Patsy Cline had the right idea when she crooned these words. If you choose an evening in summer when the sky is crystal clear, the moon rides high and the fractious breeze has soothed itself to sleep, the Prairies become a magical place to ramble. And I’m not suggesting you trudge down streets in town with overhead lights flooding the scene, or along gravel roads where vehicles never cease to rush.

No, I’m proposing you follow a well-worn cow path through a meadow behind the barn, or perhaps meander down a grassy trail past a sighing field of wheat. Places such as these capture my fancy – places that are reflective and quiet.

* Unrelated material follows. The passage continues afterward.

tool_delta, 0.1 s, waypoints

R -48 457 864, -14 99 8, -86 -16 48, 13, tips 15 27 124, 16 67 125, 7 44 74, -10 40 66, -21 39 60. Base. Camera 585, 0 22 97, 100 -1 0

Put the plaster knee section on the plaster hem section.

Daughter Aliyah and I did just this the other night. It was a little after midnight and the farm lay silent as we stole across the lawn and paused on our bridge among the cattails. They’ve flourished this year with all the rain, leaving only a small space open where the creek gurgles through.

We hopped off the opposite side and wound our way through clover, its scent heavy and cloying, eventually finding ourselves in the cow pasture. Of course, there’s a certain risk involved when following a groove worn into the earth by cattle, particularly when sight is limited, and one is wearing pink running shoes, but these are trivial matters of no consequence on such a night.

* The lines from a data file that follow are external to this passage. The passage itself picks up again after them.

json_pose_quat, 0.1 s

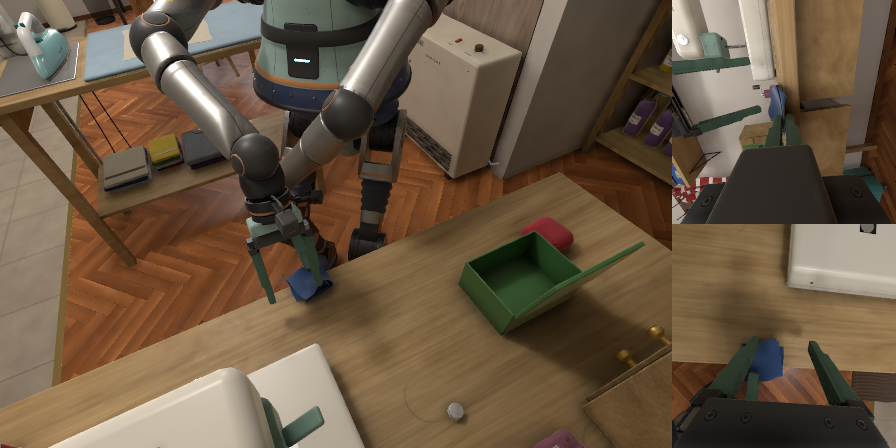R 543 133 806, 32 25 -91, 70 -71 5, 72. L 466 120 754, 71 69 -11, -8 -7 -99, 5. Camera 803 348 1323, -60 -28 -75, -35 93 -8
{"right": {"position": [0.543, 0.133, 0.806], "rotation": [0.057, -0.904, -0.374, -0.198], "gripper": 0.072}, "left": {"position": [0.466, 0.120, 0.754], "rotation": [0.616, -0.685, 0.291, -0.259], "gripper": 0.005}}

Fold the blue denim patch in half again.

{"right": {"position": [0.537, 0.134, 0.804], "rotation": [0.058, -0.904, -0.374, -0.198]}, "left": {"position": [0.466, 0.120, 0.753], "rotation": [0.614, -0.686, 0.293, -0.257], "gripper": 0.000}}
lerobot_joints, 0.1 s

After strolling past the oat crop, we ended by flopping down on a hill overlooking the yard. We lolled on grass damp with dew, and talked, and gazed at the stars until we began to feel as though we weren’t alone. Tiny flickering lights began to appear in the warm air around us and I told Aliyah a story of fireflies and her brother, Chris.

It was one summer, years ago, on a family visit to Manitoba. There always seemed to be plenty of lightening bugs in the countryside where my uncles lived (also ticks, but that’s another story with none of the pleasant overtones I’m trying to convey). Ten-year-old Chris bounded though the yard collecting the flashy little insects in a jar, until bedtime, when I told him to let them go and come inside.

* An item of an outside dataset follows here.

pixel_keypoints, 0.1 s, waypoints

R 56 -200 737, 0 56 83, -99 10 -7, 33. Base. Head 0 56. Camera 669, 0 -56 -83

 “But it took me so long to catch them,” he protested loudly, clutching the Mason jar to his chest.

Presently, Chris dragged himself through the kitchen and looked at me with listless, empty eyes.

“They’re gone,” he mumbled, his voice trembling with emotion.

I felt a pang of guilt as I beheld the small, dejected boy ascend the staircase to his room.

Maybe I should have let him keep one, I thought, closing the door to my own darkened bedroom later. Berating myself for crushing an innocent lad’s request for a few lousy bugs, I lay down.

Wait – was that a light I saw in the corner? Naw, couldn’t be. Hang on – there it was again.It flickered right, then flashed left, and then two more joined in. Suddenly my room was filled with the blinking lights of fireflies!

Innocent lad, be damned, that little varmint purposely released them in my bedroom! I hollered his name and the door opened a smidgeon. A pair of small lips were pressed to the crack, “Well – you didn’t say whereto let them go.”

Aliyah and I giggled on the hilltop as I told her this tale, our folded arms for pillows and the fireflies and stars our glowing companions.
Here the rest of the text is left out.